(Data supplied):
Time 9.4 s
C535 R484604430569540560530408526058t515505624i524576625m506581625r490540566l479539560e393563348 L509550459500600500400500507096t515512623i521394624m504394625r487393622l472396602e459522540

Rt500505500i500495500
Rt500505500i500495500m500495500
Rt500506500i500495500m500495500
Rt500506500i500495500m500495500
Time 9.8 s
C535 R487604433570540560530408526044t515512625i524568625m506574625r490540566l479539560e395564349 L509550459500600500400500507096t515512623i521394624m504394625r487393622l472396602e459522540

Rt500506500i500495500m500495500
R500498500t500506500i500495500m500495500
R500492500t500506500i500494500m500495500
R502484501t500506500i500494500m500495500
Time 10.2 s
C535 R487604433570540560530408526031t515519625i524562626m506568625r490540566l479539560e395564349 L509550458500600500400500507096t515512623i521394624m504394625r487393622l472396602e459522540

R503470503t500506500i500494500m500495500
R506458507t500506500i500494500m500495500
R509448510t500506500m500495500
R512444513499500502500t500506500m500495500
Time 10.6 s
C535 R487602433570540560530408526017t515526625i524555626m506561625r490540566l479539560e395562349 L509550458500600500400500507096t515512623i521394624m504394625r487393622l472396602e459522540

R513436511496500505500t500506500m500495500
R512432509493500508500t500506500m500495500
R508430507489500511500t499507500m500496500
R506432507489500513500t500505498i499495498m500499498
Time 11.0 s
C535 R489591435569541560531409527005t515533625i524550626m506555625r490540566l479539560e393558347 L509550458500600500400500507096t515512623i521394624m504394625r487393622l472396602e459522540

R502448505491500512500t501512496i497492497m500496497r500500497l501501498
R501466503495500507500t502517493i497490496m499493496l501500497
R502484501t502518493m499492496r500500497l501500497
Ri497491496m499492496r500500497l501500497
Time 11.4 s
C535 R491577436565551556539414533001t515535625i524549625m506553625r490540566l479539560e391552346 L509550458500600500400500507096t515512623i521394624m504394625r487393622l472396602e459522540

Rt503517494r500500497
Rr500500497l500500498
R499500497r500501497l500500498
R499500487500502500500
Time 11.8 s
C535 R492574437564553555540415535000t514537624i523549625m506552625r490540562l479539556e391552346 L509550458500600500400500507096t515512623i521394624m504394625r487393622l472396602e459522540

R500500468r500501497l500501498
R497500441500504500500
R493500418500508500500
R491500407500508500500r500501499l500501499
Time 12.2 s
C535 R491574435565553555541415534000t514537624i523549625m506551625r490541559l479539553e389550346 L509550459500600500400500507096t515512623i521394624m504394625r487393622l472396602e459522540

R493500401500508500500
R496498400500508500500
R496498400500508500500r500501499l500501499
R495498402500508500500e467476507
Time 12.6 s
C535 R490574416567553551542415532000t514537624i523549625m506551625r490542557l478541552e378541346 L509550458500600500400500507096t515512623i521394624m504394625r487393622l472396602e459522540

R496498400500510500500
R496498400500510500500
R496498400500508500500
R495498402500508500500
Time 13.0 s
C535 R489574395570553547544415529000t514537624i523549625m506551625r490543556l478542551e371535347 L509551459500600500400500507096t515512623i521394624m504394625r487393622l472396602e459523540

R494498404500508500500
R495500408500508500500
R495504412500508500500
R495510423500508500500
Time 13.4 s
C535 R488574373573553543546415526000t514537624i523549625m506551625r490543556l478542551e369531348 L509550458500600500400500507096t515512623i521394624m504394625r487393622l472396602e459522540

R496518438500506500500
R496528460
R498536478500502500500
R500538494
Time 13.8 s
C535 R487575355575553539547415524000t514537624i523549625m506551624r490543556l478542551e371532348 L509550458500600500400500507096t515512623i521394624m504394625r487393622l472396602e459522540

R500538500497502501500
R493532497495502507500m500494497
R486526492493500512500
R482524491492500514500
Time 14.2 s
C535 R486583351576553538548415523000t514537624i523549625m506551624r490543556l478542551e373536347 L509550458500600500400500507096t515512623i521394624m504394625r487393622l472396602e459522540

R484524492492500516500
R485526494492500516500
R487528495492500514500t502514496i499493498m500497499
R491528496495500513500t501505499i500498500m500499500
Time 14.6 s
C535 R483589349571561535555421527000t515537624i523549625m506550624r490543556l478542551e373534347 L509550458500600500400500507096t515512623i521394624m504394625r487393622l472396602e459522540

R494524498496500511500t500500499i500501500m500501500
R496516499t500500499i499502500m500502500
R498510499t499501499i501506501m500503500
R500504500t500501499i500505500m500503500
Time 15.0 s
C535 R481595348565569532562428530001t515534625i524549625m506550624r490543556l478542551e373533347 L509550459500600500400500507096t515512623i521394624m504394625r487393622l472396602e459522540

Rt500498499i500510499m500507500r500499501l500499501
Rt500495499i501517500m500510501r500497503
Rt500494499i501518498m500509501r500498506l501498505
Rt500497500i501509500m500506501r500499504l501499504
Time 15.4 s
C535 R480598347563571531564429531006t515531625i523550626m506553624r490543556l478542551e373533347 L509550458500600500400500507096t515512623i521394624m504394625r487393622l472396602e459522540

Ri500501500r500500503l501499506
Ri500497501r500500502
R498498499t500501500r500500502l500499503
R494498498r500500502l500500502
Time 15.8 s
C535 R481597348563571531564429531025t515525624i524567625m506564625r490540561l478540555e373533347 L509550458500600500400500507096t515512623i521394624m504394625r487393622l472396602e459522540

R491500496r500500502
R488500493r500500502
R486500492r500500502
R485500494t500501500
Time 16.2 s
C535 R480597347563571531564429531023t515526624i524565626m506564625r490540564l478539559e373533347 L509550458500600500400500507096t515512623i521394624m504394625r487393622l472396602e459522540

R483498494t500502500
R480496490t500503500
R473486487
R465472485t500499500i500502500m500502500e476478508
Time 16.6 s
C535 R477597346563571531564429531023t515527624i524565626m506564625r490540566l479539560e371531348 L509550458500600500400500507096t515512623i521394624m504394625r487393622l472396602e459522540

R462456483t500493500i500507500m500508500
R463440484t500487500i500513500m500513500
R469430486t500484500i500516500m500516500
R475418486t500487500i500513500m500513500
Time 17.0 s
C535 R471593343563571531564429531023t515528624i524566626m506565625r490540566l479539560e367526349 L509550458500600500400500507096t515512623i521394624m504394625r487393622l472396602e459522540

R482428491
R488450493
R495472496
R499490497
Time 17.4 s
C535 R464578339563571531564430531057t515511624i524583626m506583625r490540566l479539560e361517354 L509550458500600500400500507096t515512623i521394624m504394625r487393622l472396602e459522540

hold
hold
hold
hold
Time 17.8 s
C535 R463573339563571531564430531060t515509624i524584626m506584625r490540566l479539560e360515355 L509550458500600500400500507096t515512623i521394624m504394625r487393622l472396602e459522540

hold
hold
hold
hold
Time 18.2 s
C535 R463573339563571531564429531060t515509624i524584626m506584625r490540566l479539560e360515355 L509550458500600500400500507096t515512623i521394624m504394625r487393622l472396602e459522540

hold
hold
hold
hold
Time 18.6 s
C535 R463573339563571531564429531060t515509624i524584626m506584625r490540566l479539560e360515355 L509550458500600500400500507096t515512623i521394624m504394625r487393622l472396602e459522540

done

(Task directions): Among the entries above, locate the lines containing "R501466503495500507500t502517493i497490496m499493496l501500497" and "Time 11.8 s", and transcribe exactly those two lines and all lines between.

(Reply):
R501466503495500507500t502517493i497490496m499493496l501500497
R502484501t502518493m499492496r500500497l501500497
Ri497491496m499492496r500500497l501500497
Time 11.4 s
C535 R491577436565551556539414533001t515535625i524549625m506553625r490540566l479539560e391552346 L509550458500600500400500507096t515512623i521394624m504394625r487393622l472396602e459522540

Rt503517494r500500497
Rr500500497l500500498
R499500497r500501497l500500498
R499500487500502500500
Time 11.8 s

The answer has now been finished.